By using this model to fit the experimental data in Fig. 4b, we obtain an activation energy E = 16 ± 3 meV, which is reasonably close to the recently discovered low-energy phonon mode (8 meV)³⁷ coupled to NBOs in SiO₂. This suggests that the inter-configurational α → β conversion process might be promoted by a low-energy vibration, such as a NBO bending mode enhancing the interaction between a NBO and its surrounding atoms and thereby stabilizing the perturbed electronic density of the non-bridging moiety. Following this argument, the 1.9 eV and the 2.5 eV emissions seem to be ascribable to two NBO configurational variants. Accordingly, the green band is peaked at 2.5 eV, which is consistent with the emission energy of NBOs perturbed by the interaction with nearby groups^27,36. In Fig. 4f, we summarize the emission spectra, determined either experimentally or theoretically, for different NBO variants, including the ‘free NBO’ species reported in the original work by Skuja³⁰ and the NBOs perturbed by the interaction with nearby alkali ions found by Zatsepin et al.²⁷ in alkali-silicate glasses, which show progressively lower emission energy from 2.6 eV to 2.4 eV in the sequence Li → Na → K, according to the lower ionic field strength of cations with larger ionic radius. Accordingly, theoretical calculations on different types of SiO₂ surfaces predicted larger transition energies for NBO groups interacting with nearby bridging oxygen atoms³⁶.

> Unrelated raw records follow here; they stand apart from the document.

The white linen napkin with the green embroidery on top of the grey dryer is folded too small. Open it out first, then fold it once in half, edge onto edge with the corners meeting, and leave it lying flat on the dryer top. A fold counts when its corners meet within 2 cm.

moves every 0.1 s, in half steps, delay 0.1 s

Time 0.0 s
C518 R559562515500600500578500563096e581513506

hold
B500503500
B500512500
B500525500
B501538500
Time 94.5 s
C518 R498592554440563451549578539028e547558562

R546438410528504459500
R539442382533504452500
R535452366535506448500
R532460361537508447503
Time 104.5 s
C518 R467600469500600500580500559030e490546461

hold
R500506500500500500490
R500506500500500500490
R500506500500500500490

The observation of the red-emitting and green-emitting STEs being ‘unperturbed’ or ‘structurally perturbed’ variants of the same NBO centre has important consequences on our understanding of the optical behaviour of crystalline SiO₂. Specifically, it explains why the red emission from ‘non-interacting’ NBOs has never been observed in quartz, while it is commonly exhibited by amorphous or amorphized SiO₂ materials. The more compact structure of quartz with respect to the open network of amorphous silica promotes the interaction between NBOs and their surrounding lattice. As a result, exciton decay occurs exclusively through interacting NBOs, leading to the typical green luminescence band and no red emission by isolated NBOs. To verify this point, in Fig. 4g, h, we also report the band-to-band excited photoluminescence spectra of pure synthetic quartz, respectively before (sample p-q) and after (sample n-q) neutron irradiation. In agreement with the above interpretation, the pristine material exhibits photoluminescence in the green spectral region at 2.5–2.7 eV. On the other hand, upon partial amorphization by heavy neutron irradiation (at a fluence of 10¹⁸ cm⁻²)³⁶, the low temperature photoluminescence spectrum becomes dominated by a 1.6–1.8 eV red emission band compatible with the radiative decay of non-interacting NBOs, completely quenched at room temperature.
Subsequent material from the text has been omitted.